Highlights & Insights

  • The character-encryption experiment is the most ingenious design of this paper—it effectively isolates the contributions of prior knowledge and ICL via simple character mapping, with a concise methodology and clear conclusions. This experimental paradigm can be transferred to studies of other low-resource languages.
  • The finding that "grammar is useless" carries significant implications—even though grammatical information is highly useful for human learners, LLMs do not seem to utilize formalized grammar rules effectively.
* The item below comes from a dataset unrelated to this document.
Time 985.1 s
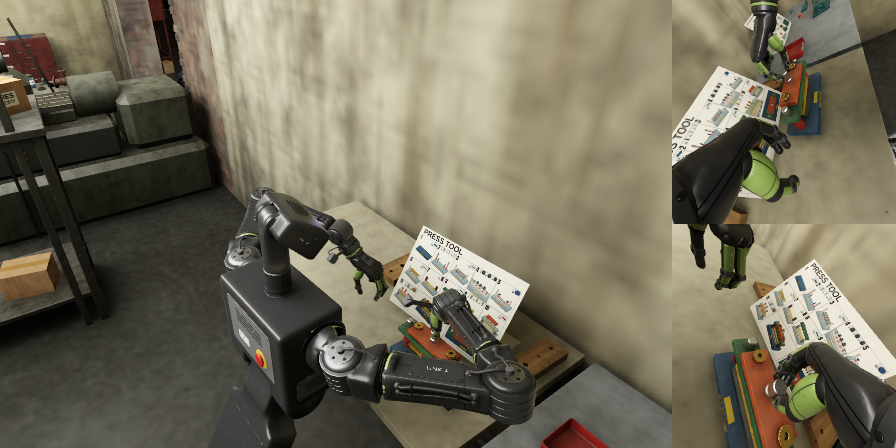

This suggests that prompt design should focus on vocabulary and examples rather than grammatical explanations.
  • The application of data augmentation demonstrates the practical value of in-context translation—not just translation itself, but also as a tool to generate synthetic training data, enabling a 300M small model to achieve performance comparable to a 70B large model.

Limitations & Future Work

  • Only investigated one language (Manchu), which is an agglutinative language with clear boundaries between stems and suffixes; whether the study's conclusions hold for languages with other typological characteristics (such as isolating or inflectional languages) remains uncertain.
  • Only explored the Manchu \(\rightarrow\) English direction, without investigating the reverse direction.
  • The CoT experiments tested only limited strategies; more optimized CoT designs might yield different results.
  • The character-encryption did not alter the typological characteristics of Manchu (e.g., word order, agglutinative structure); more aggressive "pseudo-language" designs might lead to different findings.
  • Future work can extend this framework to more low-resource languages, especially those with different distributions of corpus resources.
  • vs LingoLLM (Zhang et al., 2024b): LingoLLM verified the feasibility of in-context translation across multiple low-resource languages but did not systematically ablate the contribution of each component. This paper's ablation experiments are more rigorous and comprehensive.
  • vs Tanzer et al. (2024): This ICLR 2024 work proposed a benchmark for learning to translate from a grammar book but did not differentiate the relative contributions of dictionaries and grammar. This paper clearly demonstrates that dictionaries are far more important than grammar.
  • vs Hus & Anastasopoulos (2024): EMNLP 2024's "Back to School" also explored utilizing grammar books for translation but did not conduct encryption experiments to isolate prior knowledge.

Rating

  • Novelty: ⭐⭐⭐⭐ The encryption experiment is ingeniously designed, and the ablation analysis is comprehensive, though the method itself (prompt + retrieval) is not novel.
  • Experimental Thoroughness: ⭐⭐⭐⭐⭐ Extremely detailed ablations, multi-model comparisons, encryption experiments, and data augmentation applications make it highly complete.
  • Writing Quality: ⭐⭐⭐⭐⭐ Logically rigorous, clear figures and tables, and detailed appendices, making it a high-quality empirical research paper.
  • Value: ⭐⭐⭐⭐ Provides a clear practical guide for low-resource in-context translation (prioritize dictionaries and examples, ignore grammar and CoT).